Episodes in this series

Ez-PAVE was conducted exclusively in South Korea, and the trial's treatment environment differed from US practice in notable ways. PCSK9 inhibitor use was minimal—approximately 2%—because reimbursement and access constraints limited their availability at the time. Bempedoic acid was similarly unavailable. Yet ezetimibe use reached approximately 28%, substantially higher than typical US rates—a finding that underscores ezetimibe's underutilization in American practice despite a decades-long safety record and strong outcome data.

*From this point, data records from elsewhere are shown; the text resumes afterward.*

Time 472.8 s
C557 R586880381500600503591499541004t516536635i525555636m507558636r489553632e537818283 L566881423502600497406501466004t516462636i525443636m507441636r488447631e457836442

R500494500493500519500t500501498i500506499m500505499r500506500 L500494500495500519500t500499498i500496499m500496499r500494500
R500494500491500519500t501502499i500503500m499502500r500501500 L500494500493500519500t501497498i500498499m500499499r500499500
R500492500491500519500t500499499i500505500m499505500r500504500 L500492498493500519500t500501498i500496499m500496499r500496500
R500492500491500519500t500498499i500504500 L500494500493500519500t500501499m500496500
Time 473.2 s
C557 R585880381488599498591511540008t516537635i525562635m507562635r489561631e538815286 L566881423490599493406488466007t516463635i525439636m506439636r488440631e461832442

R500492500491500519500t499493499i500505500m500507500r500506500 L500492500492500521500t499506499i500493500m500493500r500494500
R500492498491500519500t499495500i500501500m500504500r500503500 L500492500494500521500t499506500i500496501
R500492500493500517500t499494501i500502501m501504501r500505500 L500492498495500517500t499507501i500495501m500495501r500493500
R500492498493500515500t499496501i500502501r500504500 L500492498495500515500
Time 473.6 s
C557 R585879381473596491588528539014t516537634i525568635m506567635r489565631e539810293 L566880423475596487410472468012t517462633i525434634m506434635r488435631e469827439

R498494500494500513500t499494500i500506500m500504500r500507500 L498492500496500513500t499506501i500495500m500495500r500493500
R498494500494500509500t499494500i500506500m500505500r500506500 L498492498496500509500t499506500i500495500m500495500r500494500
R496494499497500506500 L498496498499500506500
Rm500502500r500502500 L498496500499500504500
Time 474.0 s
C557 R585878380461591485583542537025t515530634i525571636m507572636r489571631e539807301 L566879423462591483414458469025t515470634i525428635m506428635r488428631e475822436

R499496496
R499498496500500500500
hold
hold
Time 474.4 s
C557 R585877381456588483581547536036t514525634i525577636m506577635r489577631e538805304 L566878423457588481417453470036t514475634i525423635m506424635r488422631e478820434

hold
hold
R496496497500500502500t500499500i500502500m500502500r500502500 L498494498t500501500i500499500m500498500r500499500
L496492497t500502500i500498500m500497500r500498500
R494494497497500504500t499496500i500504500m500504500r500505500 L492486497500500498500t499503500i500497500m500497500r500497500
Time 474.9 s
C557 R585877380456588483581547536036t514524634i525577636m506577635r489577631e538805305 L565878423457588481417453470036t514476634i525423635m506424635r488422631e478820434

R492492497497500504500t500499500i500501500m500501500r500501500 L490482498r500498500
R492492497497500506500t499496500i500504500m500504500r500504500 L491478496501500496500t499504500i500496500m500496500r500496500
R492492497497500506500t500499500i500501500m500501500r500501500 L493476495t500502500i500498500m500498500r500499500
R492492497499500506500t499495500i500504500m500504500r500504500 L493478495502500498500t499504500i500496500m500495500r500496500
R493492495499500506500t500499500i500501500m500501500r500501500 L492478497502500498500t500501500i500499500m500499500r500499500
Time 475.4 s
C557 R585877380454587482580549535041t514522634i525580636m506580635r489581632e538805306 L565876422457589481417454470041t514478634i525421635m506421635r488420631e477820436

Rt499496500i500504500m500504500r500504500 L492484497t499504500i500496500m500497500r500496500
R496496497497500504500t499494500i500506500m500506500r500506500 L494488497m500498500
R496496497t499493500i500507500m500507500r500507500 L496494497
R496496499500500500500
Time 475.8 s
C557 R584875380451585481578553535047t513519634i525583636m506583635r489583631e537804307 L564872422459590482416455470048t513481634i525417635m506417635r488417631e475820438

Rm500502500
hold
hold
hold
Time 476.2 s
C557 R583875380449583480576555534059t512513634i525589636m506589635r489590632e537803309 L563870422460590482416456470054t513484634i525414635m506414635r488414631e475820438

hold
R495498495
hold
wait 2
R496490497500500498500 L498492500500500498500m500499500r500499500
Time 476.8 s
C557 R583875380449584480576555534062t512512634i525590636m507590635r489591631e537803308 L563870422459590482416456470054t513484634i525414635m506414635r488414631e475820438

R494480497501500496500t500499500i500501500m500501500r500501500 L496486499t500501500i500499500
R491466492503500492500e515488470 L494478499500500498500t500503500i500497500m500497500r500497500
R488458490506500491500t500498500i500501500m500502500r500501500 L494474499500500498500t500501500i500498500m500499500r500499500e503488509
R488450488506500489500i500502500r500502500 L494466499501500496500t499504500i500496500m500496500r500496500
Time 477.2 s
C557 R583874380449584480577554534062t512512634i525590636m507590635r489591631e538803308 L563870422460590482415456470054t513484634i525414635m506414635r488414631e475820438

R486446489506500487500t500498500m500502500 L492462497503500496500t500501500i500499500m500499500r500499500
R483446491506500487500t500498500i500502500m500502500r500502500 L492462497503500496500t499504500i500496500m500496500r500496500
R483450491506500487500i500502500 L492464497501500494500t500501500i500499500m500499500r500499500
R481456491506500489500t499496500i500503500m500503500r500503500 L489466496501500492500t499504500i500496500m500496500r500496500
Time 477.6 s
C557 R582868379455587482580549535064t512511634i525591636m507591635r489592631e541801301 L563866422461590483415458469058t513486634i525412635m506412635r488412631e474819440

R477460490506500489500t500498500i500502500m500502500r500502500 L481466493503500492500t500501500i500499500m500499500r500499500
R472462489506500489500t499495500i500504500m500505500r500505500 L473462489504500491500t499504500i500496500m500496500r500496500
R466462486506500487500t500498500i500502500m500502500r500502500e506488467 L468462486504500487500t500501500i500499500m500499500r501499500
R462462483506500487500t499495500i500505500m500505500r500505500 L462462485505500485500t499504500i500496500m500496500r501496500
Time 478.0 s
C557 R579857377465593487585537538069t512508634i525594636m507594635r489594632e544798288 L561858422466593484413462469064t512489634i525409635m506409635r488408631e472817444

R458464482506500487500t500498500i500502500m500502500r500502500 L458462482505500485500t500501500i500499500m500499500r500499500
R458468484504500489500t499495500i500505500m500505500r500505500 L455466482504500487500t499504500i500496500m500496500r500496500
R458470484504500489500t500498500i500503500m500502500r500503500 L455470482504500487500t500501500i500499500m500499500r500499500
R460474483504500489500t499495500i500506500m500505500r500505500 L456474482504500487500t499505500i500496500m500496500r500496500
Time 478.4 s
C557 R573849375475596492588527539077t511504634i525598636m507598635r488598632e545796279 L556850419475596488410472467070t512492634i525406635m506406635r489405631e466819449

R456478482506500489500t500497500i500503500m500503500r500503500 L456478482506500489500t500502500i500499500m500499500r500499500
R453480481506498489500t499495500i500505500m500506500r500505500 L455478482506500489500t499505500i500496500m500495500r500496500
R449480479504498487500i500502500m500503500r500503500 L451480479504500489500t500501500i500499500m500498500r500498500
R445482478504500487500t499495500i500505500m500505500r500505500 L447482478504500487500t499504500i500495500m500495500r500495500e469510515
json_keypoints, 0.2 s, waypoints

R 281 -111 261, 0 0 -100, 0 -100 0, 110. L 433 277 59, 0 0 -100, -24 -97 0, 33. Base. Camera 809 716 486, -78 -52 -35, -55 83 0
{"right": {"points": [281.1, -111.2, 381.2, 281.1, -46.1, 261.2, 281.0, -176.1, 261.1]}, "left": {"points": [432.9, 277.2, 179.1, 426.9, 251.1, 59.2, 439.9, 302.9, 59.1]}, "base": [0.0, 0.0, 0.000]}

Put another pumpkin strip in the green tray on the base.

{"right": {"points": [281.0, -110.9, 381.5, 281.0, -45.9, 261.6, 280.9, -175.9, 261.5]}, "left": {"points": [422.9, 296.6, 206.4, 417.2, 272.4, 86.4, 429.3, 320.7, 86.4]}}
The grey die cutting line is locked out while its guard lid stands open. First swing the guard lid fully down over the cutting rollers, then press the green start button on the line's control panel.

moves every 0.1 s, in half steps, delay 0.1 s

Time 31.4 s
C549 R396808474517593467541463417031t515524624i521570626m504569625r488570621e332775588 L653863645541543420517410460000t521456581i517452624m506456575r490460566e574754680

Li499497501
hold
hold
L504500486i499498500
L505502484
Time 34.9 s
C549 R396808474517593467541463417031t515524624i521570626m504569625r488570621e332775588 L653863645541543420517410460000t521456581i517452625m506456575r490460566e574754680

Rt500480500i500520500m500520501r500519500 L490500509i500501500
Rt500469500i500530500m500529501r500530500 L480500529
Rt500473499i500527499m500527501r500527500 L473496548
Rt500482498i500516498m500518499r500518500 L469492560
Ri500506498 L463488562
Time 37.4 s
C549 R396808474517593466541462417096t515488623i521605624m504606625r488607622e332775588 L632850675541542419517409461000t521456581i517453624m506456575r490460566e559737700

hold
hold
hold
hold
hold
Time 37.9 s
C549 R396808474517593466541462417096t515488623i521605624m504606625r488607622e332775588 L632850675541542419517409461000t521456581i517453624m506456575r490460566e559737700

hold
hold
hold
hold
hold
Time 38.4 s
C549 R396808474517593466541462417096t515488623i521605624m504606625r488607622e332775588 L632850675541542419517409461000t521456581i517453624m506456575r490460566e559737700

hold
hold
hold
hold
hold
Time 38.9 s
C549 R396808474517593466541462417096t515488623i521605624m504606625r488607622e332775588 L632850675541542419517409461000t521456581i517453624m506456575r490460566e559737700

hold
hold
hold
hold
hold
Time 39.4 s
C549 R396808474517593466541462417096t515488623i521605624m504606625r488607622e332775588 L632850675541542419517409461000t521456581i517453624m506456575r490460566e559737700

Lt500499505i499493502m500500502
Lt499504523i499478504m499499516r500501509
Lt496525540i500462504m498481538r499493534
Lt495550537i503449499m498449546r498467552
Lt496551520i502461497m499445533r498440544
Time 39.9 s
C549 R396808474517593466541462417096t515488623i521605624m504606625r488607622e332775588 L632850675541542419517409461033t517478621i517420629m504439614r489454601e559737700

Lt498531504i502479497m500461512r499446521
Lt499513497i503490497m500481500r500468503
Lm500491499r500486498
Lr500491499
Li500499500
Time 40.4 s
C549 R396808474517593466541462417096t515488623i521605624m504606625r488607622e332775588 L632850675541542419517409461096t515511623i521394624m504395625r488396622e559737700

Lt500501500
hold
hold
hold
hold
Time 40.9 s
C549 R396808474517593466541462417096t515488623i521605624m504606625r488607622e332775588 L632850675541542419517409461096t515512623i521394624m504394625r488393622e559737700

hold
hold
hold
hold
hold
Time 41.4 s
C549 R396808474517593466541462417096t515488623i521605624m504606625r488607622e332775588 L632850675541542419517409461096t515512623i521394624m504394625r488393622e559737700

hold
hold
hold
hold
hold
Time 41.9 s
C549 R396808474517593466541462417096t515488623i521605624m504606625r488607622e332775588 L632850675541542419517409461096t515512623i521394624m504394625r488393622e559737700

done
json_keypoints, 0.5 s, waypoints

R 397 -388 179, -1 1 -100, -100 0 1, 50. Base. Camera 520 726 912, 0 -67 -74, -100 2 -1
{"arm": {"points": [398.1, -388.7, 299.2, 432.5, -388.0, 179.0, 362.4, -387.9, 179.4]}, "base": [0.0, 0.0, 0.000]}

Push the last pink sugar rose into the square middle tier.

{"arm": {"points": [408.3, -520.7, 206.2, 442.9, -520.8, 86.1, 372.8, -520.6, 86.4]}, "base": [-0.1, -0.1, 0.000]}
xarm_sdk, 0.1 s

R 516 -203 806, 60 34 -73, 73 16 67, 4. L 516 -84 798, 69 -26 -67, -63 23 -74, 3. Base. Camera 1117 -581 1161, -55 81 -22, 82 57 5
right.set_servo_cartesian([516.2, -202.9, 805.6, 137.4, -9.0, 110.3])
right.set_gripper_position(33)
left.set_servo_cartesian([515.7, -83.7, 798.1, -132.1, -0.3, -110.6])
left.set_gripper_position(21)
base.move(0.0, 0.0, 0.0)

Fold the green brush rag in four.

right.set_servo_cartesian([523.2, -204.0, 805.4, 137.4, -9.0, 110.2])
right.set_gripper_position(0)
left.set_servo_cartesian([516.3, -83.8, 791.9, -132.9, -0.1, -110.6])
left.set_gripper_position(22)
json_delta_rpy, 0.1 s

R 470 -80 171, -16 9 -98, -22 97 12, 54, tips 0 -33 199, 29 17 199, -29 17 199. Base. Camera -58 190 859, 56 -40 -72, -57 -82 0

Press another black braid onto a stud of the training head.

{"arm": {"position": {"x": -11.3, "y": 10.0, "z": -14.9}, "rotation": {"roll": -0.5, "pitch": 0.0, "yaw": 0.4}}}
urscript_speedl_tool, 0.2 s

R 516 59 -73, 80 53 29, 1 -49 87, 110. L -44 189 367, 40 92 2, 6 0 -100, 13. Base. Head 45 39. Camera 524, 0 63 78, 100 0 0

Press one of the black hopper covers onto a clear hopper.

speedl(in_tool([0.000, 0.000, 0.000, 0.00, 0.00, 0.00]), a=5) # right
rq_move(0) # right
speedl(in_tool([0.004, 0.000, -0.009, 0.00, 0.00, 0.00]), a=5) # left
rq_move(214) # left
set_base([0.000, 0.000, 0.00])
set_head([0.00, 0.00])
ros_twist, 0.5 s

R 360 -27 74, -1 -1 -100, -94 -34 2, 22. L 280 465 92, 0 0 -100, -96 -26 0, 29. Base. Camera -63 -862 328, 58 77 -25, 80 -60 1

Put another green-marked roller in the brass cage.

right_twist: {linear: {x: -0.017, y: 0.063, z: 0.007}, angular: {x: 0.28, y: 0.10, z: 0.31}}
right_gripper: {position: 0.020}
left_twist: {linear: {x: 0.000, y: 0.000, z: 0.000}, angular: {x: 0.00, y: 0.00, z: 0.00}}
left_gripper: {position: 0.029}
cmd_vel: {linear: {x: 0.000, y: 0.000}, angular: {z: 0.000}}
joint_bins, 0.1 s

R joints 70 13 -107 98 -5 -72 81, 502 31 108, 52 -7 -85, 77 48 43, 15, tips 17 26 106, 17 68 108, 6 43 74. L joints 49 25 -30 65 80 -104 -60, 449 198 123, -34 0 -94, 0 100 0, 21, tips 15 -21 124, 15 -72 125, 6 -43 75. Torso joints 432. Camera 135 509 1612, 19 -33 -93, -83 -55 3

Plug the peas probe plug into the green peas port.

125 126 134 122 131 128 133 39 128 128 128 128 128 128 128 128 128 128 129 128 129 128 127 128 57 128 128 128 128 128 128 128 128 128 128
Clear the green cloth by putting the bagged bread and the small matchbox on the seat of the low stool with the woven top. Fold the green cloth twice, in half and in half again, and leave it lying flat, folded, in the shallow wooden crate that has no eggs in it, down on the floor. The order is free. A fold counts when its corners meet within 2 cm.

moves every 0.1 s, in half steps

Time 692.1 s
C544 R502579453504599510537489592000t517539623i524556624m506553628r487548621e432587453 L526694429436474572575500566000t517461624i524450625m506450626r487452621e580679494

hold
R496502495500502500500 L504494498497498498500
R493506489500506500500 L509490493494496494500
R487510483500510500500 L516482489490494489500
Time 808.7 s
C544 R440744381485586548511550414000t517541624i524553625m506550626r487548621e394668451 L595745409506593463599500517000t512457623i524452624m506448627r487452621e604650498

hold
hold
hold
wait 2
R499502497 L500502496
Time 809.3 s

Even within this combination-friendly context, only 61% of patients in the intensive arm reached the below-55 mg/dL target 3 years. This is a powerful reminder that achieving guideline-recommended goals requires maximizing the full toolkit. Had PCSK9 inhibitors and bempedoic acid been broadly accessible, goal attainment rates might have been considerably higher. In the US, where these agents are available but often face prior authorization hurdles, the practical barrier is not scientific—it is systemic.
Regarding generalizability, the findings are reassuring rather than limiting. Populations of Asian descent often experience more statin-related muscle symptoms, yet fewer than 3% of participants in the intensive arm discontinued or reduced their statin dose due to adverse effects—and no excess in new-onset diabetes or worsening glycemic control was observed. This challenges the perception, prevalent in observational literature, that statin side effects are highly common; trial data consistently suggest that many reported symptoms reflect a nocebo effect rather than true pharmacologic harm. The RACING trial further supports combination therapy in this population. Taken together, the data from South Korea reinforce principles—lower is better, combination therapy is essential, and intensive LDL lowering is safe—that are fully applicable in Western clinical settings.